Весьма заметно, что управление соединениями и частями корпусов нарушено (скорее всего уже утрачено). Наиболее красноречиво об этом говорит надпись на карте, в которой командование всеми частями 6-го гвардейского корпуса поручено командиру 294-й стрелковой дивизии подполковнику Вержбицкому. А где тогда находятся командиры и штабы корпусного звена? Почему они обстановкой уже не владеют? Трудно догадаться, в каких местах находятся и остальные пункты управления дивизий и бригад. Информация только о немногих из них нанесена на карту.
Помимо всего прочего в ходе сражения было разного рода безалаберщины. В частности, командир 259-й стрелковой дивизии потерял управление полками и неправильно информировал вышестоящее командование о положении частей дивизии. Командир 944-го стрелкового полка этой же дивизии в течение 2–3 сентября не имел связи с батальонами и в течение трех дней не смог найти минометной роты своего полка. 191-я стрелковая дивизия при вводе ее в бой имела от 0,02 до 0,03 боекомплекта мин и 45-мм снарядов, а у бойцов 259-й стрелковой дивизии не было ручных гранат. Танковые бригады и батальоны Волховского фронта действовали мелкими группами на широком фронте, в результате чего уже до 15 сентября потеряли 105 танков. Боевые машины использовались на танконедоступной местности, вязли в болотах, подрывались на своих же минных полях. Немало танков в ходе боев „пропало без вести“»[102]
.При этом все эти причины и условия не отменяют случаев массового героизма советских солдат.
Танк лейтенанта Шмакова, будучи подбитым, 192 часа продолжал драться с врагом. Как писала фронтовая газета 265-й стрелковой дивизии: «Экипаж нападал.

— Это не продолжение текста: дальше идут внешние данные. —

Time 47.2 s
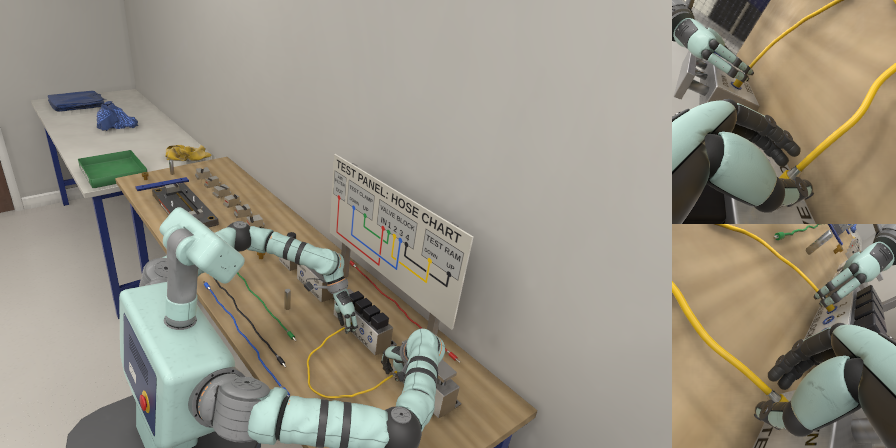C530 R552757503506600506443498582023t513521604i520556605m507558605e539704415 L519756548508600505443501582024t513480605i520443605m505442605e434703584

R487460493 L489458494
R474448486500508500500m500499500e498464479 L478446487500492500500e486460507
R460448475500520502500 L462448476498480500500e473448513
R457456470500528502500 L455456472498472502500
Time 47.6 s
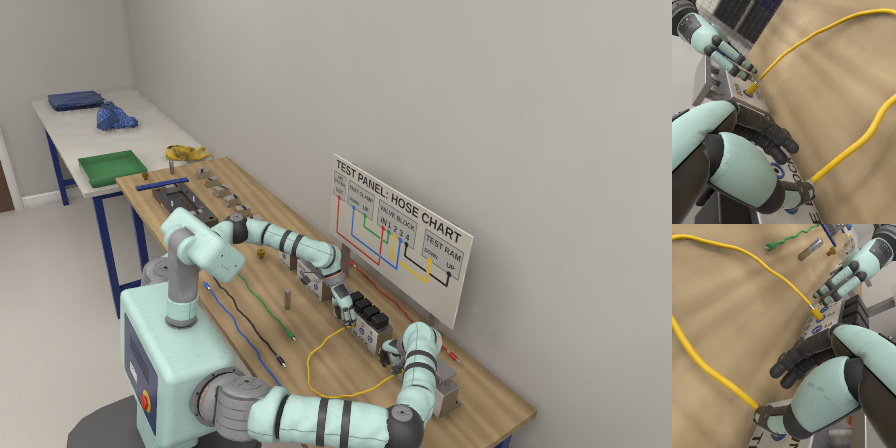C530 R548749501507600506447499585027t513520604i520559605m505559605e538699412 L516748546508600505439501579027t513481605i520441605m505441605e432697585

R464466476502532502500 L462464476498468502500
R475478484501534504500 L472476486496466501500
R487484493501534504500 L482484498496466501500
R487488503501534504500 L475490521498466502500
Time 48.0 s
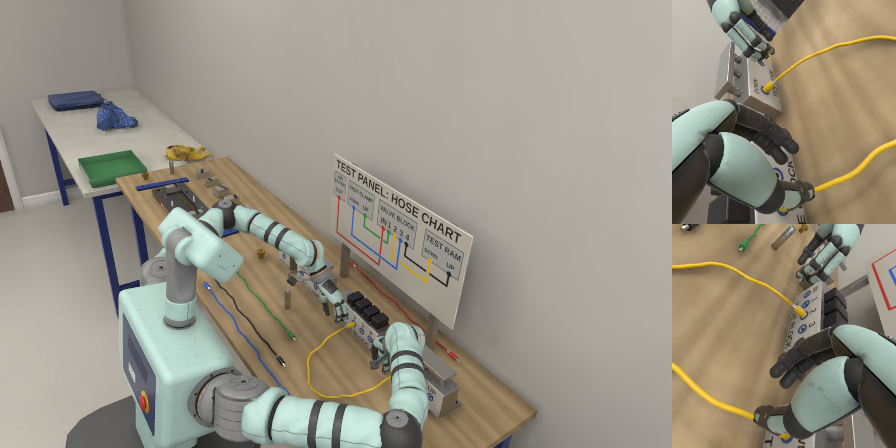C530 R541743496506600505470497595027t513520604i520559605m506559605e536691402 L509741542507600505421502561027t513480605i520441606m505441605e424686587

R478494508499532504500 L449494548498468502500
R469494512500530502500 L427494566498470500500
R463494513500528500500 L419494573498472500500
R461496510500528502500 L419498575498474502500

Измученный жаждой и голодом, израненный, он продолжал действовать. Пять дней каждый член экипажа получал паек — глоток воды, нацеженный из радиатора. Это было все. А люди, простые советские солдаты, продолжали жить и действовать. Они смотрели смерти в глаза. Но они думали о жизни, о том, что всегда волнует советских людей — о партии. На шестые сутки осады к ним прополз парторг Сычев, здесь, под пулями врага, Лапыгин и Иванов подали заявления в партию и заполнили анкету. Экипаж восстанавливал свою машину: вырыл во всю длину танка окоп и подвел гусеницу, отремонтировал мелкие поломки. И все это делалось под огнем. Раненые отказывались отползать в тыл, они оставались в строю, оберегая свою машину.
На восьмые сутки третье ранение получил механик-водитель Александр Иванов. Снарядом ему оторвало кисть руки. Иванов молчал. Также молча пополз он с командиром выбираться из окружения. На полпути его оставили силы. Шмаков потащил своего раненого друга. Остальные бойцы экипажа остались оберегать машину.
Они не сдались врагу. Они расстреляли свои боеприпасы, кончились осколочные снаряды — они били „фрицев“ бронебойными. Не стало снарядов — били по врагу из пулемета. Было бы надо, они зубами вцеплялись в его горло, но не сдались. Вскоре гул боя отдалился от той высоты, на которой стоял советский танк»[103]
.В этих патетичных строчках, если отбросить заявления о приеме в партию, вырисовываются обыденные чудеса мужества и героизма советского солдата. Без куража, без истерики. Просто… ну а кто, если не я? Больше некому.
Но больше всего поражает история связиста Богатова. Уроженец деревни Савково Тургеневской волости Меленковского уезда Владимирской губернии, ему было 23 года. «До войны он закончил Селинскую школу-семилетку, потом работал в колхозе. За год до начала войны пошел на действительную службу. Мечтательный, тихий паренек тайком писал стихи. В свободное от военных учений время он доставал заветный альбом и аккуратно вписывал в него свои лирические строчки. Писал о родной деревне, о сенокосе, об осенних туманных утрах, о том, как вечерами поет за околицей гармонь. А еще в этом альбоме были стихи, посвященные Шуре — девушке, которую он любил»[104]
. Даже писать грамотно не умел. Вот его последнее письмо, написанное домой в марте 1942 года после ранения.«Здравствуйте, папа, мама, брат Вася и Виктор. Шлю вам Горячий боевой большевистский привет, и множество наилучших пожеланий в вашей работе и жизни.
Мама, в настоящее время я жив и здоров. С 10 марта снова нахожусь в другой части, в артиллерийском полку, который имеет задачу в уничтожении гитлеровских бандитов. С момента выбытия из Ленинграда я уже много кое-где побывал в схватках с гитлеровцами. Раньше, до ранения, мне приходилось иметь дело с белофиннами, а теперь имел уже и имею дело с немчурой.